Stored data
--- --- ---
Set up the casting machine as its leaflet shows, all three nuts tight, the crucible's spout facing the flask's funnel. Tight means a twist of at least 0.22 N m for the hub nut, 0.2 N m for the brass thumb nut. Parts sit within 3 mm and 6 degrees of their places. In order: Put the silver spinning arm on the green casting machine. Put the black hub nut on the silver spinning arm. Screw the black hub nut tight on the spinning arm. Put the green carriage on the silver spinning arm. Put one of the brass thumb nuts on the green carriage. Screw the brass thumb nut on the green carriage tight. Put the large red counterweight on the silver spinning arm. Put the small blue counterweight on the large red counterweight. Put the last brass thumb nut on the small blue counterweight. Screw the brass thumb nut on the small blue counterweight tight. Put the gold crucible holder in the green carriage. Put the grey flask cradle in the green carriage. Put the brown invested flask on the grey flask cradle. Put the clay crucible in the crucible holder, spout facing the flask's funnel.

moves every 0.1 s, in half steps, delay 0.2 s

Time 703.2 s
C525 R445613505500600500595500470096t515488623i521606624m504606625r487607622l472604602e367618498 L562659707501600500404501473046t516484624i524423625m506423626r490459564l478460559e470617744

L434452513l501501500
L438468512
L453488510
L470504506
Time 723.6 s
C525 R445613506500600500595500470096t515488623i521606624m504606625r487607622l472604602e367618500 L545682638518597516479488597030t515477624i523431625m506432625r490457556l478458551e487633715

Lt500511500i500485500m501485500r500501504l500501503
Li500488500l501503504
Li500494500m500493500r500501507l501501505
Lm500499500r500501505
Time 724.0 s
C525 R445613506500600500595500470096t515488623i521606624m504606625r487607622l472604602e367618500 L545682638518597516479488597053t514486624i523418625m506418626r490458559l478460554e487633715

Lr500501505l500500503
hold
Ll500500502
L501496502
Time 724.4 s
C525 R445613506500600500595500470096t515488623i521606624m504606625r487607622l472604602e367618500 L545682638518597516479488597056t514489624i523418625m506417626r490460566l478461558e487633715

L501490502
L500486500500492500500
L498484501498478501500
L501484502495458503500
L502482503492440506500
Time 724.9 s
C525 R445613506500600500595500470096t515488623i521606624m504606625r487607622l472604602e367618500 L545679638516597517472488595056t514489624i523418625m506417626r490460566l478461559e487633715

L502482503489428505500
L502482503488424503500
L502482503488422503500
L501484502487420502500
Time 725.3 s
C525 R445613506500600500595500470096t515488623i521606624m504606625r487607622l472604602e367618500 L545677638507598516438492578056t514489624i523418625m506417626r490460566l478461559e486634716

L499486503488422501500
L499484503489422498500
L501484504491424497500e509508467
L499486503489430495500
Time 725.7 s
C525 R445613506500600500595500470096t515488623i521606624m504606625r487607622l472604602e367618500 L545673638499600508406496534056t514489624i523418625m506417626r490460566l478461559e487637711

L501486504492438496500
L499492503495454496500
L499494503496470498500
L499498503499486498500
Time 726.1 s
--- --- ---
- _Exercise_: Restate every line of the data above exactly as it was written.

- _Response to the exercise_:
Set up the casting machine as its leaflet shows, all three nuts tight, the crucible's spout facing the flask's funnel. Tight means a twist of at least 0.22 N m for the hub nut, 0.2 N m for the brass thumb nut. Parts sit within 3 mm and 6 degrees of their places. In order: Put the silver spinning arm on the green casting machine. Put the black hub nut on the silver spinning arm. Screw the black hub nut tight on the spinning arm. Put the green carriage on the silver spinning arm. Put one of the brass thumb nuts on the green carriage. Screw the brass thumb nut on the green carriage tight. Put the large red counterweight on the silver spinning arm. Put the small blue counterweight on the large red counterweight. Put the last brass thumb nut on the small blue counterweight. Screw the brass thumb nut on the small blue counterweight tight. Put the gold crucible holder in the green carriage. Put the grey flask cradle in the green carriage. Put the brown invested flask on the grey flask cradle. Put the clay crucible in the crucible holder, spout facing the flask's funnel.

moves every 0.1 s, in half steps, delay 0.2 s

Time 703.2 s
C525 R445613505500600500595500470096t515488623i521606624m504606625r487607622l472604602e367618498 L562659707501600500404501473046t516484624i524423625m506423626r490459564l478460559e470617744

L434452513l501501500
L438468512
L453488510
L470504506
Time 723.6 s
C525 R445613506500600500595500470096t515488623i521606624m504606625r487607622l472604602e367618500 L545682638518597516479488597030t515477624i523431625m506432625r490457556l478458551e487633715

Lt500511500i500485500m501485500r500501504l500501503
Li500488500l501503504
Li500494500m500493500r500501507l501501505
Lm500499500r500501505
Time 724.0 s
C525 R445613506500600500595500470096t515488623i521606624m504606625r487607622l472604602e367618500 L545682638518597516479488597053t514486624i523418625m506418626r490458559l478460554e487633715

Lr500501505l500500503
hold
Ll500500502
L501496502
Time 724.4 s
C525 R445613506500600500595500470096t515488623i521606624m504606625r487607622l472604602e367618500 L545682638518597516479488597056t514489624i523418625m506417626r490460566l478461558e487633715

L501490502
L500486500500492500500
L498484501498478501500
L501484502495458503500
L502482503492440506500
Time 724.9 s
C525 R445613506500600500595500470096t515488623i521606624m504606625r487607622l472604602e367618500 L545679638516597517472488595056t514489624i523418625m506417626r490460566l478461559e487633715

L502482503489428505500
L502482503488424503500
L502482503488422503500
L501484502487420502500
Time 725.3 s
C525 R445613506500600500595500470096t515488623i521606624m504606625r487607622l472604602e367618500 L545677638507598516438492578056t514489624i523418625m506417626r490460566l478461559e486634716

L499486503488422501500
L499484503489422498500
L501484504491424497500e509508467
L499486503489430495500
Time 725.7 s
C525 R445613506500600500595500470096t515488623i521606624m504606625r487607622l472604602e367618500 L545673638499600508406496534056t514489624i523418625m506417626r490460566l478461559e487637711

L501486504492438496500
L499492503495454496500
L499494503496470498500
L499498503499486498500
Time 726.1 s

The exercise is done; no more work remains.